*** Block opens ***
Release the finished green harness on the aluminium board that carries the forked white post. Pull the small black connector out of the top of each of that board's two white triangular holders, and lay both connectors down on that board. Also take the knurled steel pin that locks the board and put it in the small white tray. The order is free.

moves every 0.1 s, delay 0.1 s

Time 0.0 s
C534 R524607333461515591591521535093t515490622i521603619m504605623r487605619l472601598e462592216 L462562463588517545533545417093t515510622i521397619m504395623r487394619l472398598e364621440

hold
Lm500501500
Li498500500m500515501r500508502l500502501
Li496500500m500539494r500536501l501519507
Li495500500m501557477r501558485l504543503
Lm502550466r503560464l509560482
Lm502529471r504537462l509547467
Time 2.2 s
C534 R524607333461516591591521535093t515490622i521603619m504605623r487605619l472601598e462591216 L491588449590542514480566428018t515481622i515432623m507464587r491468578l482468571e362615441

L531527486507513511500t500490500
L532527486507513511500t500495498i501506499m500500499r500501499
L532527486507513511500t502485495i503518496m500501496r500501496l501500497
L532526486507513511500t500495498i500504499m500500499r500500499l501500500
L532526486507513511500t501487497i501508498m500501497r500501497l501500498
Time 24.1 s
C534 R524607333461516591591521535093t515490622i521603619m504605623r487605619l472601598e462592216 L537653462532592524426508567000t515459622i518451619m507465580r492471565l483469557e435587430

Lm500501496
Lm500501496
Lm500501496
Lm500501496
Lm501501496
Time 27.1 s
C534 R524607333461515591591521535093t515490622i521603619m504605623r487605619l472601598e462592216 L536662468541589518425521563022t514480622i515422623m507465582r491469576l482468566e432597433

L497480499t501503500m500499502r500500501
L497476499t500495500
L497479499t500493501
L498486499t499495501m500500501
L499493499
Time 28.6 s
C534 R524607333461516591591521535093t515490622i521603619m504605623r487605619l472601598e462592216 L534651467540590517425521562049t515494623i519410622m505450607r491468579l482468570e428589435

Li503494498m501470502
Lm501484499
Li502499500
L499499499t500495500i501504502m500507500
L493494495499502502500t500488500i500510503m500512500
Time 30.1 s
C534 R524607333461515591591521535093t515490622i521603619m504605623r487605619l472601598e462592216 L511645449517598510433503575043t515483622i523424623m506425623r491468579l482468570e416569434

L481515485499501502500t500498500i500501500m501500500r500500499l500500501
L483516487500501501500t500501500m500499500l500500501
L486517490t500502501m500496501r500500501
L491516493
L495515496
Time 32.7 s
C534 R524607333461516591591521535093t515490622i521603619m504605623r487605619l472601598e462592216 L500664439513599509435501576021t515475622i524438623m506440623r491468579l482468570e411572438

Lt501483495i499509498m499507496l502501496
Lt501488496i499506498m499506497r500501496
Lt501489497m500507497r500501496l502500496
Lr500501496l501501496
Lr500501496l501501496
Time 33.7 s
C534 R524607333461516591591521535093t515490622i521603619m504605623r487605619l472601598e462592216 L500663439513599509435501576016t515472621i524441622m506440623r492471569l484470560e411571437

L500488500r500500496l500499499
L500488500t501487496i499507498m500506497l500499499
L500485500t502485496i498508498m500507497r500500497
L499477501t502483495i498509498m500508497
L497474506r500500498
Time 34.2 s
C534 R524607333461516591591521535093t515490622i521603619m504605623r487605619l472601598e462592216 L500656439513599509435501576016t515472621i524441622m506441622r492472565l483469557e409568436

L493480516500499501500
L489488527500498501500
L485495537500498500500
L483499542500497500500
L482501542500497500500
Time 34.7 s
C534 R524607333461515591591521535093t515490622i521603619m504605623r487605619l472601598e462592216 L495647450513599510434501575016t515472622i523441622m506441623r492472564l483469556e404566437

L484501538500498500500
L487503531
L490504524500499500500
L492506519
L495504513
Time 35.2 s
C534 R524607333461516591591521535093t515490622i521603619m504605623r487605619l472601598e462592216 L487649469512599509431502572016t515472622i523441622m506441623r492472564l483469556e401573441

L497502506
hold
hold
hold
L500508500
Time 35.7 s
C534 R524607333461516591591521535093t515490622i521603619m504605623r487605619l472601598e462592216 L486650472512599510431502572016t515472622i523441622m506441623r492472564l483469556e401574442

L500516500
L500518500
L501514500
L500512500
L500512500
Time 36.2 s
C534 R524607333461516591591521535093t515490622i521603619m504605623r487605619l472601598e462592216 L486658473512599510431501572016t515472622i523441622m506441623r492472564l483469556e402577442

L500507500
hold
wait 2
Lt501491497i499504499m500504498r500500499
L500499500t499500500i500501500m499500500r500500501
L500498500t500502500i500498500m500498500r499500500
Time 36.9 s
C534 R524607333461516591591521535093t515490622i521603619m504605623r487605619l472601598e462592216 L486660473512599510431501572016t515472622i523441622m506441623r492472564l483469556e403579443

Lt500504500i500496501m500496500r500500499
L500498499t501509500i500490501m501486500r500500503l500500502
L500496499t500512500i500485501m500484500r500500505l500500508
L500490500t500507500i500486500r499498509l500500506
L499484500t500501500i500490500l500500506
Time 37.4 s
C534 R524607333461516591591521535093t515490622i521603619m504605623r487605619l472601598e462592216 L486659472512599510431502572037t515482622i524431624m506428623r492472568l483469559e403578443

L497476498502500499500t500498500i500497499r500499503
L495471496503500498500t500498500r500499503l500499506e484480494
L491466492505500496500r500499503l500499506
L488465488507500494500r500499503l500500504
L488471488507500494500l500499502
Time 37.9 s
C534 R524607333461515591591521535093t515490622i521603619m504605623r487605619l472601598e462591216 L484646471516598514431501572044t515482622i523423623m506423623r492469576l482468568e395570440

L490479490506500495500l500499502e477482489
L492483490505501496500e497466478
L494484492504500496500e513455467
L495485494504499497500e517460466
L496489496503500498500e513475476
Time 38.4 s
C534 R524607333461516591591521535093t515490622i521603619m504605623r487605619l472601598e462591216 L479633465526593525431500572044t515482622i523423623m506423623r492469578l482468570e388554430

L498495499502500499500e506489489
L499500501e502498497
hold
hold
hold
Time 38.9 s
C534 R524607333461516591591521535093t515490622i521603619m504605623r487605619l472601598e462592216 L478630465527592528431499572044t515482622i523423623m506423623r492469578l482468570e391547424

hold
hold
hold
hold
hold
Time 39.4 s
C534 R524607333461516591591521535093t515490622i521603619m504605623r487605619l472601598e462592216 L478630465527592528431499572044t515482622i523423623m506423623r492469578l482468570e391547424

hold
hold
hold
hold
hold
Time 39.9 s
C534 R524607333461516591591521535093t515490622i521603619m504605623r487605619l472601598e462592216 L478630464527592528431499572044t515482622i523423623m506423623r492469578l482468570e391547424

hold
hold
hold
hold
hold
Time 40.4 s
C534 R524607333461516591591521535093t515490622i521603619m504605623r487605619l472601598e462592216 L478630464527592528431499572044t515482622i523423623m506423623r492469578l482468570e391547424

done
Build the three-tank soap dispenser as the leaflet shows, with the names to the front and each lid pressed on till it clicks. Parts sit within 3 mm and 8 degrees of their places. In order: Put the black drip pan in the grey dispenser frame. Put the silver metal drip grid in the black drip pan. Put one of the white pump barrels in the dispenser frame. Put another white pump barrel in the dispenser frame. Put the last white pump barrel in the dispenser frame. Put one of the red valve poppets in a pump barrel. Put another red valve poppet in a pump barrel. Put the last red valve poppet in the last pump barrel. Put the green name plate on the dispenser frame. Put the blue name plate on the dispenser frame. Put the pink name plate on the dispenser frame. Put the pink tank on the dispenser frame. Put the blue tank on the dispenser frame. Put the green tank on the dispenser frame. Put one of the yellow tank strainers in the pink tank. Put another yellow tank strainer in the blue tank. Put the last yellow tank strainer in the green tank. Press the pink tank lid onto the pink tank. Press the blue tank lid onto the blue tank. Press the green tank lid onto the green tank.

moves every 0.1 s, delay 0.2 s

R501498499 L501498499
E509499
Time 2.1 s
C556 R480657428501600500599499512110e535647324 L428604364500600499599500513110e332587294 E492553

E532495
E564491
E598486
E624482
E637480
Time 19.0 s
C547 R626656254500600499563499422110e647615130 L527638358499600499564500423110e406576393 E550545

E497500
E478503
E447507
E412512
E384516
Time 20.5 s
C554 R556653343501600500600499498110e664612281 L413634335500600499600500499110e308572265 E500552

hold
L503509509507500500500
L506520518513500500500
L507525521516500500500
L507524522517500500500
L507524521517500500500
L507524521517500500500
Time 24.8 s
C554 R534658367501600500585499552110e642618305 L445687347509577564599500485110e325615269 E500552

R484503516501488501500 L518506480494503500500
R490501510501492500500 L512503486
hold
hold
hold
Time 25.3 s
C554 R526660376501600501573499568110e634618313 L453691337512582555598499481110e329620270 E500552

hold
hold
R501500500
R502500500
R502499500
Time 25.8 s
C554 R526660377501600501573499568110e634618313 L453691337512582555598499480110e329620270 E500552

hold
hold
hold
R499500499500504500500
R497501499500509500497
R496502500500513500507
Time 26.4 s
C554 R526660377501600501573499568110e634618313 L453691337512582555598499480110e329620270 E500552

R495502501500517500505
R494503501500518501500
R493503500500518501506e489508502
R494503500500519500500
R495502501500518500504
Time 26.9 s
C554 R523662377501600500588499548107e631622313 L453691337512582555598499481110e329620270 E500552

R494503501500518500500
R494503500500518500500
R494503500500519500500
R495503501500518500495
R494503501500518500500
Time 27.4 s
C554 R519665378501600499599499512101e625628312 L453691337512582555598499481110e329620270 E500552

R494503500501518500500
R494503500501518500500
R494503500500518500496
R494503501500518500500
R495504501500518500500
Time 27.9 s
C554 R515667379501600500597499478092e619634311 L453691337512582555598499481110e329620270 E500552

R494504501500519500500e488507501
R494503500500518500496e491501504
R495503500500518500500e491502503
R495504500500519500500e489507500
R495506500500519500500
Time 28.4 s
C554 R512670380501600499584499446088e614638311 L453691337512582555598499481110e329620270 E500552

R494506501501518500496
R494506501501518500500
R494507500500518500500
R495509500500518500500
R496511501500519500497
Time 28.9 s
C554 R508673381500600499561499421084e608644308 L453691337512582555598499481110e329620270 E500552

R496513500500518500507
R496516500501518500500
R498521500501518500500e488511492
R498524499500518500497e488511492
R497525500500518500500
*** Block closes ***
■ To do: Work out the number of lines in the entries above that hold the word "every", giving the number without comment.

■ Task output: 2